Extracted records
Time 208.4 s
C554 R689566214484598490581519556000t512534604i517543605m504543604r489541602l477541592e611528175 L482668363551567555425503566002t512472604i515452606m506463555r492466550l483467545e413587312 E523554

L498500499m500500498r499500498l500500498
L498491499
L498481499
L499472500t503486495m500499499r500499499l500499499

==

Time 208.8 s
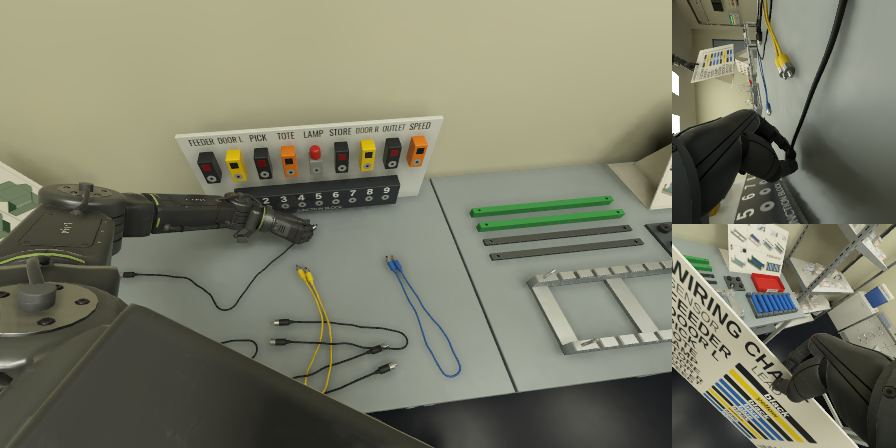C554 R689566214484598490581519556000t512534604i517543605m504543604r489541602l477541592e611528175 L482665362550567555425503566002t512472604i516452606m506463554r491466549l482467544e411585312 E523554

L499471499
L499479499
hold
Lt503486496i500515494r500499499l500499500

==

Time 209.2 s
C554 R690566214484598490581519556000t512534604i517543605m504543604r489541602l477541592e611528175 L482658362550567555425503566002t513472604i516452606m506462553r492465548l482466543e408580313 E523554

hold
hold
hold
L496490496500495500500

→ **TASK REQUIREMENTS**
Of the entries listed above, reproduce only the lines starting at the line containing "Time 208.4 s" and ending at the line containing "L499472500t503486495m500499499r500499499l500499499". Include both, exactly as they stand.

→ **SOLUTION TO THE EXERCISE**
Time 208.4 s
C554 R689566214484598490581519556000t512534604i517543605m504543604r489541602l477541592e611528175 L482668363551567555425503566002t512472604i515452606m506463555r492466550l483467545e413587312 E523554

L498500499m500500498r499500498l500500498
L498491499
L498481499
L499472500t503486495m500499499r500499499l500499499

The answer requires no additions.